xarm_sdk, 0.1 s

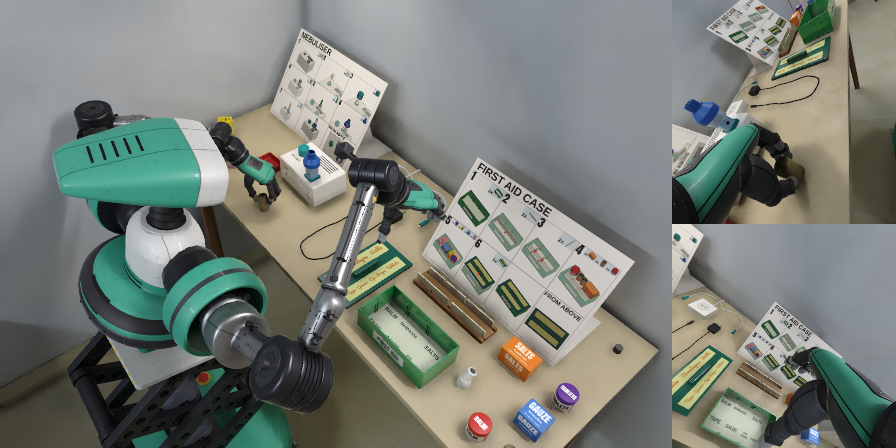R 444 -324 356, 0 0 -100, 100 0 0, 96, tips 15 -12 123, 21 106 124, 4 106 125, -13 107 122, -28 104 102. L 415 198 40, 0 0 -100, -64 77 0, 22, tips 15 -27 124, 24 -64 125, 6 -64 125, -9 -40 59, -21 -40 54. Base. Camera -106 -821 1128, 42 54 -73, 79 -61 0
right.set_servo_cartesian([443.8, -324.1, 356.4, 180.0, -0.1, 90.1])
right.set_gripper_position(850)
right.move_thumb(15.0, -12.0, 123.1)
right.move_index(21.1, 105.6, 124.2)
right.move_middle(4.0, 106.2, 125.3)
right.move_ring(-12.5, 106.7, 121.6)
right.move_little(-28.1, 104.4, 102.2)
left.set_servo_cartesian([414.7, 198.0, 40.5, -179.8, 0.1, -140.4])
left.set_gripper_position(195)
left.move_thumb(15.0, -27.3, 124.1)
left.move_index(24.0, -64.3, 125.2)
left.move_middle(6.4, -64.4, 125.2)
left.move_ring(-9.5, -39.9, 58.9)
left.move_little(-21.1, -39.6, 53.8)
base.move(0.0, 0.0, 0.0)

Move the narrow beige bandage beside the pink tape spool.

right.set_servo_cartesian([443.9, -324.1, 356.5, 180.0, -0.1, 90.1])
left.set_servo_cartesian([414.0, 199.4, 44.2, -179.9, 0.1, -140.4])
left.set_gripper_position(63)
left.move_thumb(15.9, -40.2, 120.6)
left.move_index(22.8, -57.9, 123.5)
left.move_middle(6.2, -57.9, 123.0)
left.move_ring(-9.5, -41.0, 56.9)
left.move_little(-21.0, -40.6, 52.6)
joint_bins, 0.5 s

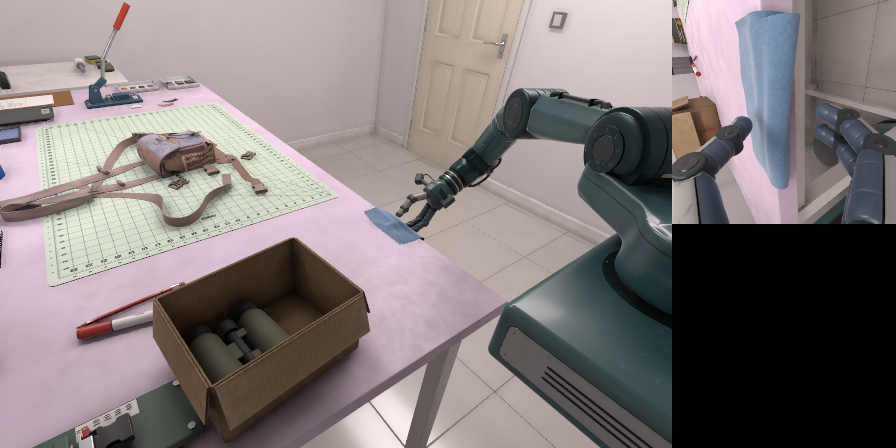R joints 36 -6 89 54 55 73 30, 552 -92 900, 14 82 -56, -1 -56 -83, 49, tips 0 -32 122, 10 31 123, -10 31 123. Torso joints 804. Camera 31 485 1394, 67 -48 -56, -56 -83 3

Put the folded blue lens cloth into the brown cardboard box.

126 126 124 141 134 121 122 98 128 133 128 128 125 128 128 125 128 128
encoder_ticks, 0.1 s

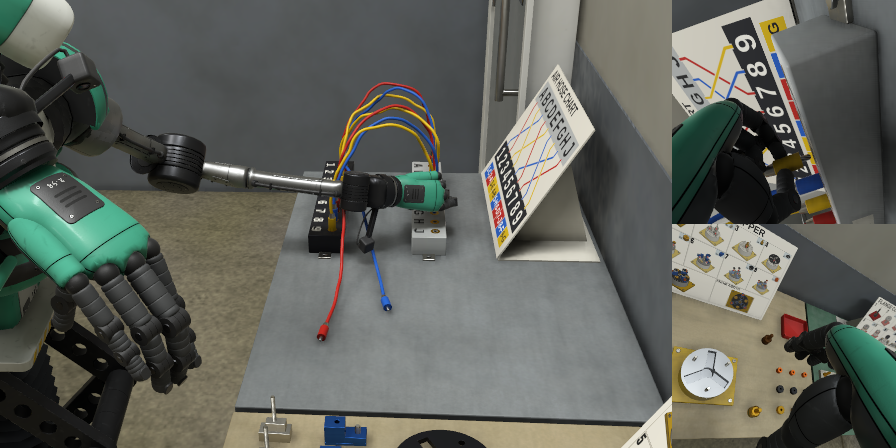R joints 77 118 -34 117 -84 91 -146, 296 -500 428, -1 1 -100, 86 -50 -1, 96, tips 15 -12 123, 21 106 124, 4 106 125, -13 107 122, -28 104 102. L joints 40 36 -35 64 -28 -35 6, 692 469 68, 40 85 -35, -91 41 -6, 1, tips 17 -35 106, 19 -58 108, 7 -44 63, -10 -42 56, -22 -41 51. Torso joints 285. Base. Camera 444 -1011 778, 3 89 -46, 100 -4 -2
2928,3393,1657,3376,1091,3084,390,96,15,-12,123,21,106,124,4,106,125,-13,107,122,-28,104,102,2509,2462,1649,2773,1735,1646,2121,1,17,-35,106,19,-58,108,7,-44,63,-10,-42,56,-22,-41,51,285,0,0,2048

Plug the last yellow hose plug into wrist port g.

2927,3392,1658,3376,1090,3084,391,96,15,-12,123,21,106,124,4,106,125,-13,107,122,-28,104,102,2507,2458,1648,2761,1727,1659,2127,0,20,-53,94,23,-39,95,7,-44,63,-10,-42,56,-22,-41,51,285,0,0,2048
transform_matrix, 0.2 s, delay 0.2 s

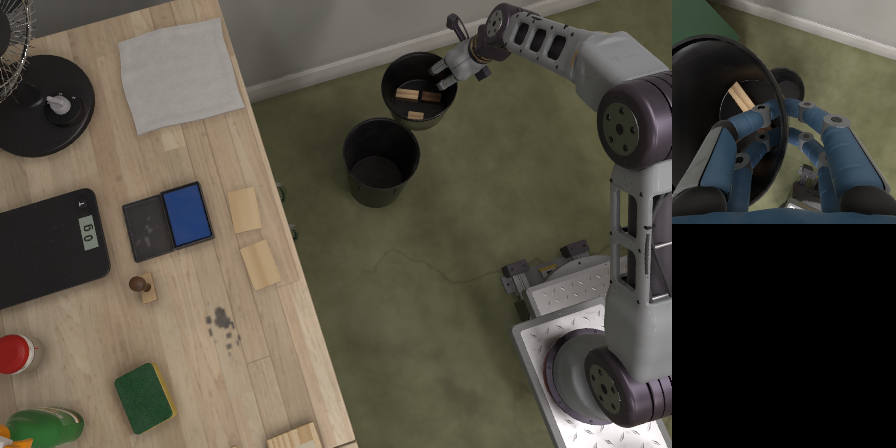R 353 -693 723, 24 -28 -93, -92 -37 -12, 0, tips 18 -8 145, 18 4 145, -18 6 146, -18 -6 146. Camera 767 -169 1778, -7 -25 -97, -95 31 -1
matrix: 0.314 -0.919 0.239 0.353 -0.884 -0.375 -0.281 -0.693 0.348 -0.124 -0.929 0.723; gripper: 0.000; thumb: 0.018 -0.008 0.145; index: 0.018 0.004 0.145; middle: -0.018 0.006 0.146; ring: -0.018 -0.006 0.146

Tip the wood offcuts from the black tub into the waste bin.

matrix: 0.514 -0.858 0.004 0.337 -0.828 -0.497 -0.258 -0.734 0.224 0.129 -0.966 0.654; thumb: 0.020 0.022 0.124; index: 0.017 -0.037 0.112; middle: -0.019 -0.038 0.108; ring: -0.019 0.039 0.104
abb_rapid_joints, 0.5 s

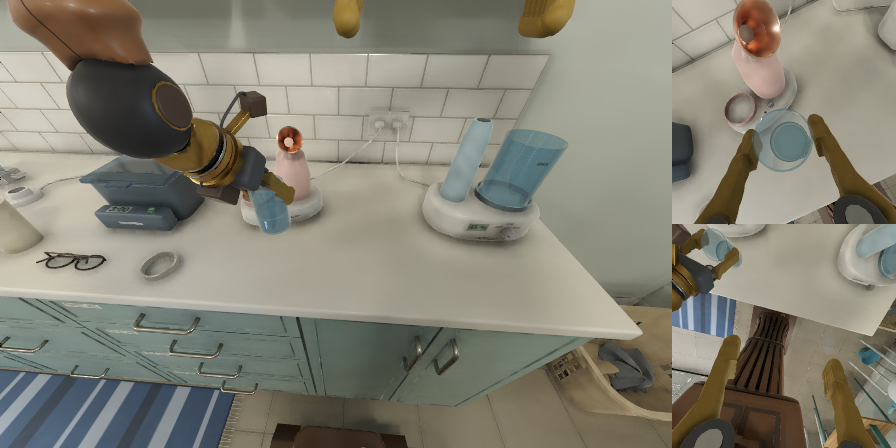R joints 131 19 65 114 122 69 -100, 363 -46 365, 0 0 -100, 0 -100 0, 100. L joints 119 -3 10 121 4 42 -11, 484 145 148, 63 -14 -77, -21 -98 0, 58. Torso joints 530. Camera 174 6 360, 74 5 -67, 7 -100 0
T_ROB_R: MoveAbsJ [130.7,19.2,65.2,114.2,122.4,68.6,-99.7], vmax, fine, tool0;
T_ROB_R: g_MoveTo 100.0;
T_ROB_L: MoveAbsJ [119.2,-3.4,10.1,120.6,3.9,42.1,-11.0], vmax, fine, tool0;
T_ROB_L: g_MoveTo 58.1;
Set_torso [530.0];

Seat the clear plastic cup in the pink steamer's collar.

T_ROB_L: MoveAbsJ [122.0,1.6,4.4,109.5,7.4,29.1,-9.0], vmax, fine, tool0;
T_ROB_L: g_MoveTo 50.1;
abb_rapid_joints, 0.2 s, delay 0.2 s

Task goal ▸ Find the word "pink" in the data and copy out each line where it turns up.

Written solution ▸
Move the narrow beige bandage beside the pink tape spool.
Seat the clear plastic cup in the pink steamer's collar.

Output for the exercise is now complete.